They had already before spotted a lamp identical to one of theirs on sale at a major retail outlet. Their complaint there brought an immediate withdrawal. Deadgood’s progress is remarkable, given that Elliot and Dan had little money themselves to invest, and no business background.

It must speak well too for the entrepreneurial culture of Northumbria University. The two were lucky in being able to spread entrepreneurial wings at a time when public money for start-ups was more plentiful. It required truffling. But Elliot and Dan promoted not only their own work but that of other designers raw like themselves.

They’d graduated in three dimensional design, Elliot an admirer especially of Verner Panton, one of Denmark’s most influential designers of modern times, Paul Smith in London, and Marcel Wanders, the Dutchman hailed by the New York Times as “the Lady Gaga of the design world.”

Their first four years after graduation were spent with a designersin- residence project at the university. They were mentored simultaneously at a hatchery for small businesses. Roger Candy, the enterprise manager at Northumbria University, encouraged them to prepare their business plan.

They did it initially not on the back of the proverbial cigarette packet, but on the back of a beer mat. Then over two years they developed it, amassing information through mentors – accountants, lawyers, journalists – giving them insights.

“It’s been a steep learning curve,” Elliot admits. “But now we’re both as passionate about business as about the creative angle. Our long-term aim is to be a platform from which emerging designers can work with an exciting young brand. We work already with about six other design studios run independently.

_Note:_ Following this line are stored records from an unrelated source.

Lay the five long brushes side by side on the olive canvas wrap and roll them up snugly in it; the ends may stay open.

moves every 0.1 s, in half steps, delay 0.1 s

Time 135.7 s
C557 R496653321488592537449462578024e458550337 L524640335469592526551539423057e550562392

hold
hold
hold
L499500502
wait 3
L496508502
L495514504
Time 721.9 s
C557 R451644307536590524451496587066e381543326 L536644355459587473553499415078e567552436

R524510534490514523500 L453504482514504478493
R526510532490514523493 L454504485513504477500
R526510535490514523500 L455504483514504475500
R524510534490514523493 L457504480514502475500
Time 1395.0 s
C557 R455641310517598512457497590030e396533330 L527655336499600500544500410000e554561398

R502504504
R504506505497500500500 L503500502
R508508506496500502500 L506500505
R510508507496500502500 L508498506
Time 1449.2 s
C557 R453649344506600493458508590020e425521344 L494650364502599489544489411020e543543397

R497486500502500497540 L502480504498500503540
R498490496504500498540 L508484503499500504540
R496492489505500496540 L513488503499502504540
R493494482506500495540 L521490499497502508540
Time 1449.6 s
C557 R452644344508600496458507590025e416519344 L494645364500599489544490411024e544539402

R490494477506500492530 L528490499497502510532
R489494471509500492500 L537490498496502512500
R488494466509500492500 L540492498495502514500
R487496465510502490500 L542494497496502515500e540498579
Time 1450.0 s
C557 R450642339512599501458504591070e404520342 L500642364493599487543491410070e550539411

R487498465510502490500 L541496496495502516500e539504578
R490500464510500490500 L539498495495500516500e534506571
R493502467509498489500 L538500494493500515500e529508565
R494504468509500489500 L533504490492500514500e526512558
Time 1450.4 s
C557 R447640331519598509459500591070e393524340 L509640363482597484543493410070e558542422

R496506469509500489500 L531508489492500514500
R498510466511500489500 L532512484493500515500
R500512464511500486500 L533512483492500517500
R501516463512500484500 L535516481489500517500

“We take certain products of their range into our Deadgood brand. We give an agreed royalty. That way we continue to work with other young creatives. That type of opportunity never existed for us. But we want to offer an aspirational brand other young designers we want to work with.”

They’ve already attracted Lee Broom (Designer of the Year at the British Design Awards in 2012) and Max Lamb (Designer of the Future in Design Miami/Basle in 2008). Elliot, 31 now and married since 2006 to Victoria, lives in West Newcastle, where they are raising daughter Molly, aged two, and son Freddie who was 12 weeks old as we talked.

Elliot now designs less himself, concentrating more on creative direction – which designers to work with, types of product preferred, also branding and photography.

“I soon realised I wasn’t the best designer so we leave that to others better than me,” he says modestly, and in contrast to triumphant sounds otherwise from the company’s press release. The partners work apart a lot now, Dan having two and a half years ago moved to London to run Deadgood’s premises opened at Islington. “With that, the business has become a lot more efficient,” Elliot says.

Dan, 30 and married to Danielle since May, shares the London office with Vicki, the firm’s sole employee. She’s a designer who also deals with sales administration and the logistics and supply chain.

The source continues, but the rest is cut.